Cependant, l’utilisation de l’anglais varie en fonction des juridictions. Ainsi, devant la Chambre pour le règlement des différends commerciaux du Tribunal régional de Francfort, l’usage de l’anglais est possible si les parties y ont expressément consenti alors que devant la NCC, l’anglais est la langue officielle de la procédure, à moins que les parties demandent au tribunal de manière unanime d’autoriser l’utilisation du néerlandais pour une partie ou pour l’ensemble de la procédure. Ainsi, dans les conditions évoquées plus haut, tant en Allemagne qu’aux Pays Bas, l’ensemble de la procédure – y compris les audiences, les soumissions écrites, les moyens de preuve ainsi que le jugement final – peut se dérouler en anglais.

En France, les procédures devant les chambres internationales peuvent se dérouler en anglais à l’exception des actes de procédure (soumissions, jugement) qui doivent obligatoirement être rédigés en français (le jugement pourra faire l’objet d’une traduction assermentée). Les experts, témoins et parties pourront être entendus et interrogés dans leur langue, avec une traduction simultanée, aux frais de la partie qui le demande.

• Procédure

Bien que les chambres internationales de Londres, Singapour et Francfort appliquent les règles de procédure générales de leurs ordres juridiques respectifs, d’autres juridictions ont adopté un ensemble de règles de procédure spécifiques pour les chambres internationales. Il s’agit là d’une caractéristique notable des chambres internationales françaises et néerlandaises.

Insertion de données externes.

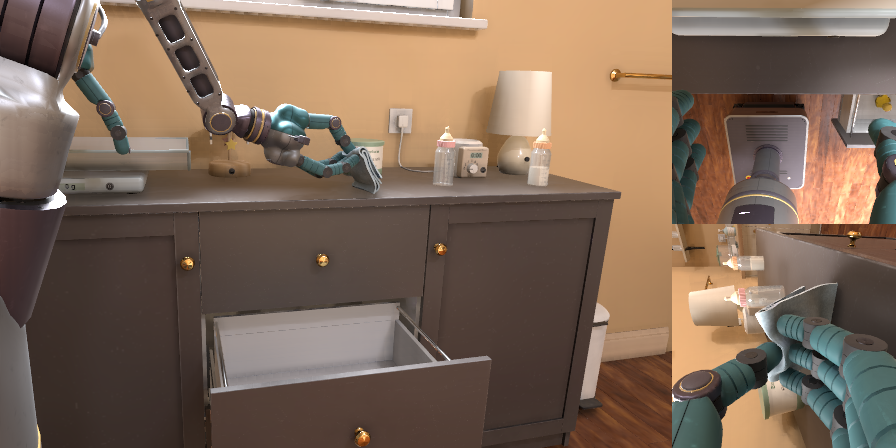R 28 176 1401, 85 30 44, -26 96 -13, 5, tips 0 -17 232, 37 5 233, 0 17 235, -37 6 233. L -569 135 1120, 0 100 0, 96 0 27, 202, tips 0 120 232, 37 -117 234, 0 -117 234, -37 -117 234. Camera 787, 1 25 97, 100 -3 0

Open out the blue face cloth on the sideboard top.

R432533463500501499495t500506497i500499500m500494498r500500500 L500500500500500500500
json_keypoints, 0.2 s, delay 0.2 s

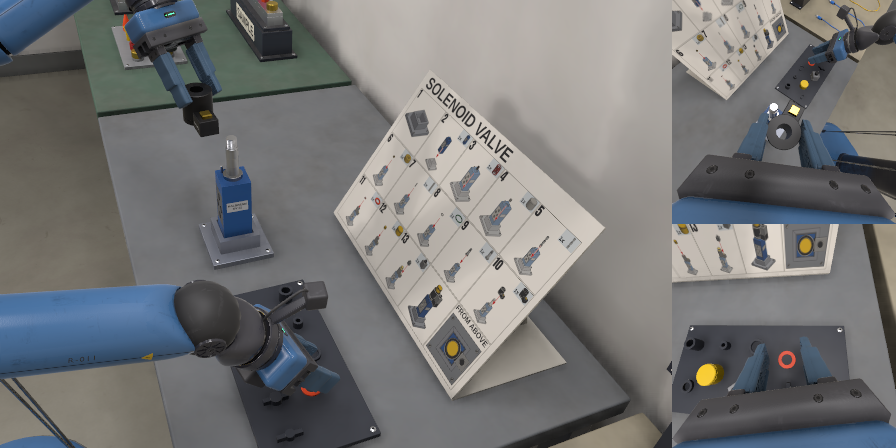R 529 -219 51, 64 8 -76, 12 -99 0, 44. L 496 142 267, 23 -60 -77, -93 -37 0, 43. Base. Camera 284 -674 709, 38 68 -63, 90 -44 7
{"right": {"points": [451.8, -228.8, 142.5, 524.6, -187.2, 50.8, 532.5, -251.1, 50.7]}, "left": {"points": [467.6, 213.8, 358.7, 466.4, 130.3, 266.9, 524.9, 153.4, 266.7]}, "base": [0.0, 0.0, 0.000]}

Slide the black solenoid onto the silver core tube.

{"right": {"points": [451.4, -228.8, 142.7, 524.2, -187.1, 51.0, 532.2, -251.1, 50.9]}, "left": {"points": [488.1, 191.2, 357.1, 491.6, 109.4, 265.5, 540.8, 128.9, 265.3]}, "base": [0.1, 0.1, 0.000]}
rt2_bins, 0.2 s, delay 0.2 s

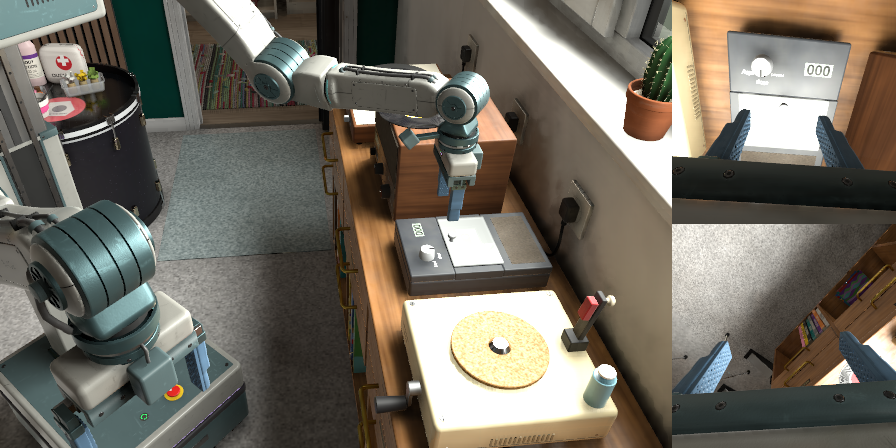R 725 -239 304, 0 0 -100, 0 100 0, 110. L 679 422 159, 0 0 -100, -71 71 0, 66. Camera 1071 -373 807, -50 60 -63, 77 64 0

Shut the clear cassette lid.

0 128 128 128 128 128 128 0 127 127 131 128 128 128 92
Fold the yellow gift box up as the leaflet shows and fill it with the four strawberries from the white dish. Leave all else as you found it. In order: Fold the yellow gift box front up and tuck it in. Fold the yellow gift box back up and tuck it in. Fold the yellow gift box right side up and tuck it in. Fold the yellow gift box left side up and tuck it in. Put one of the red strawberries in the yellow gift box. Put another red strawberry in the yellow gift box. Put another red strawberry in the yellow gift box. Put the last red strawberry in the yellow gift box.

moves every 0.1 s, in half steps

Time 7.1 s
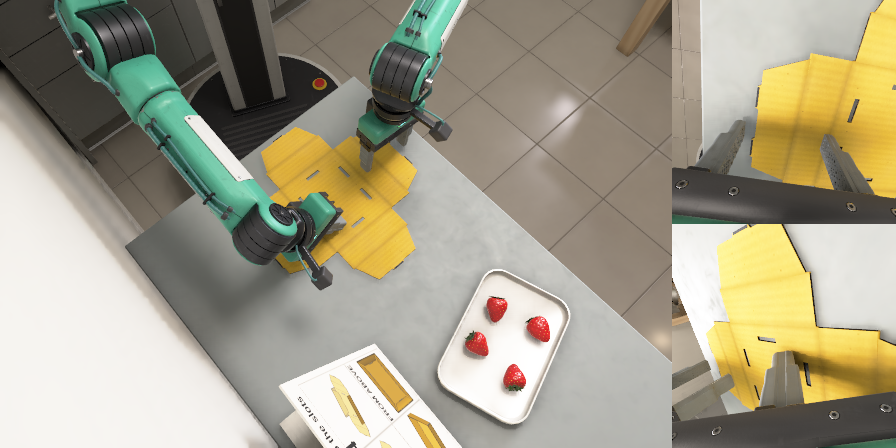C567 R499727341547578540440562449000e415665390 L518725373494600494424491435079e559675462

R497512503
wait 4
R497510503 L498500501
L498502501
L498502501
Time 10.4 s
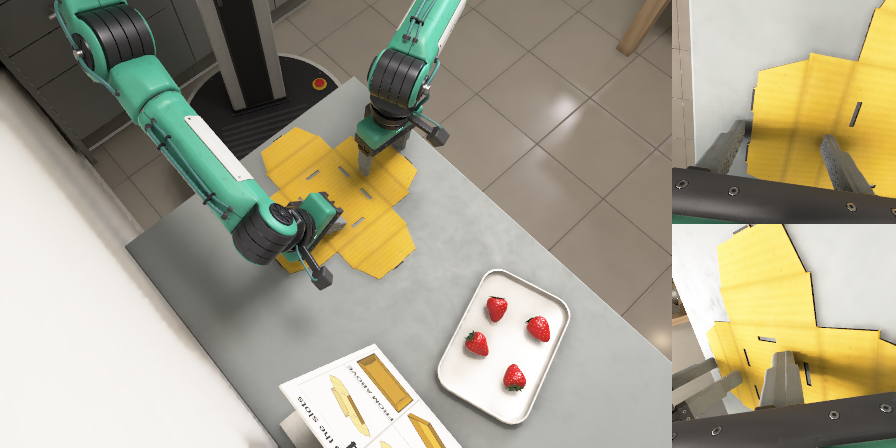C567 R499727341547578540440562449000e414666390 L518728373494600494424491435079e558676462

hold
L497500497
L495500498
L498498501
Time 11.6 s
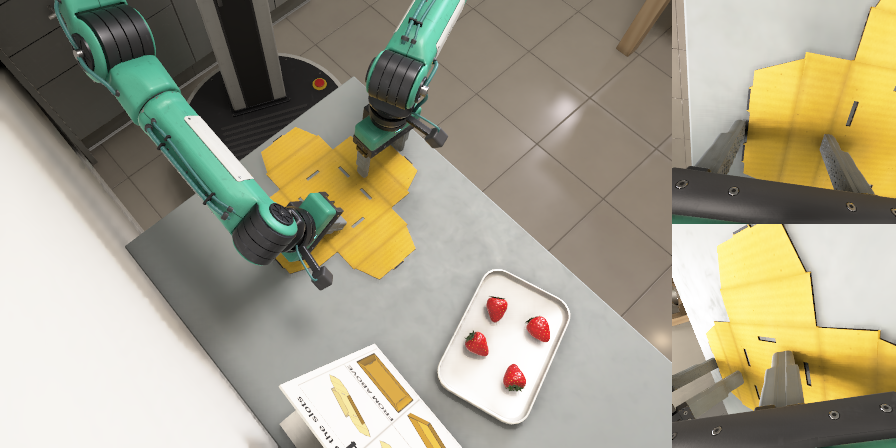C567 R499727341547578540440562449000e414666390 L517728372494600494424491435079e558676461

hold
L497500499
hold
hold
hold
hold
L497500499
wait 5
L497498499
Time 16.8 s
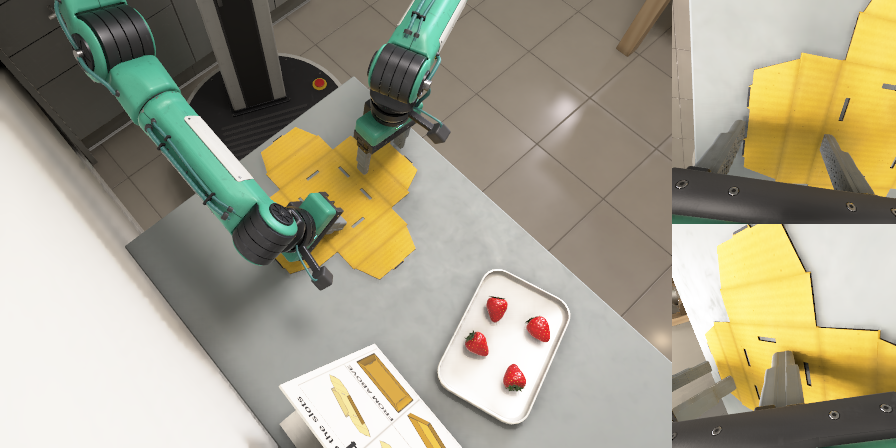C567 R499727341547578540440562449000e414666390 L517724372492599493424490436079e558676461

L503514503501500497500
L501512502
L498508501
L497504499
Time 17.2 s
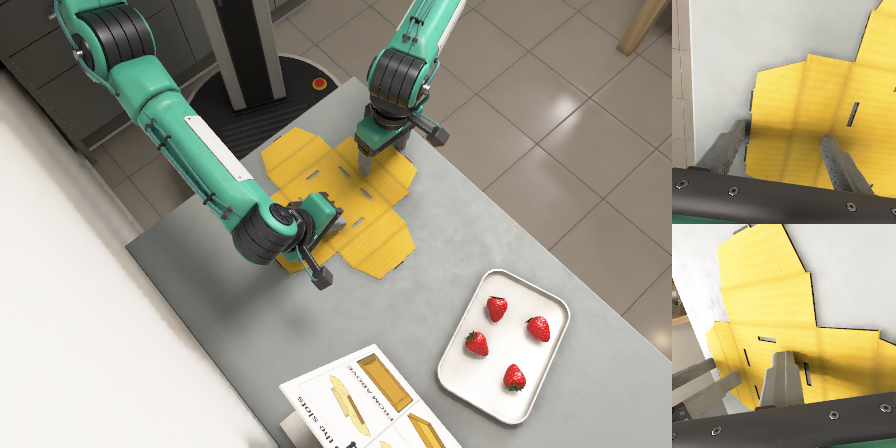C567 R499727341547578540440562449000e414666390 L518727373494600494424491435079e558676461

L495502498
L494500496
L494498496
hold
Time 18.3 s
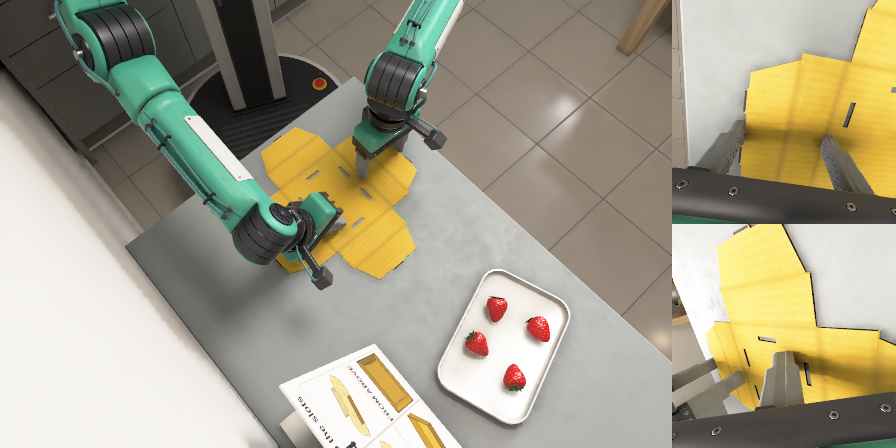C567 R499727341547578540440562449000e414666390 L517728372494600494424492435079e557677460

En effet, afin d’introduire des caractéristiques de la common law et des procédures d’arbitrage international, les chambres internationales françaises et néerlandaises ont mis en place des procédures sur mesure et plus adaptées, dans le respect du droit procédural national. Ainsi, dès le début d’une procédure devant les chambres internationales françaises, un calendrier de procédure pourra être fixé. Devant la chambre internationale de la Cour d’appel de Paris, des audiences supplémentaires entre le tribunal et les parties pourront se tenir à divers stades de la procédure afin de recueillir l’accord des parties sur différents points de procédure. La preuve testimoniale occupe également une place importante, permettant aux juges d’interroger les parties et à ces dernières de procéder à un contre-interrogatoire des témoins ou experts. Comme indiqué par François Ancel, président de la chambre internationale de la Cour d’Appel de Paris, lors de la conférence organisée par Paris Place de Droit et le Tribunal de Commerce de Paris [8] , aux dispositions des Protocoles s’ajoutera un guide de procédure plus détaillé à l’usage des parties. Celui-ci donnera entre autres la possibilité aux parties de préparer un mémorandum commun listant les points d’accord et ceux qui restent litigieux, ainsi qu’un dossier de pièces commun.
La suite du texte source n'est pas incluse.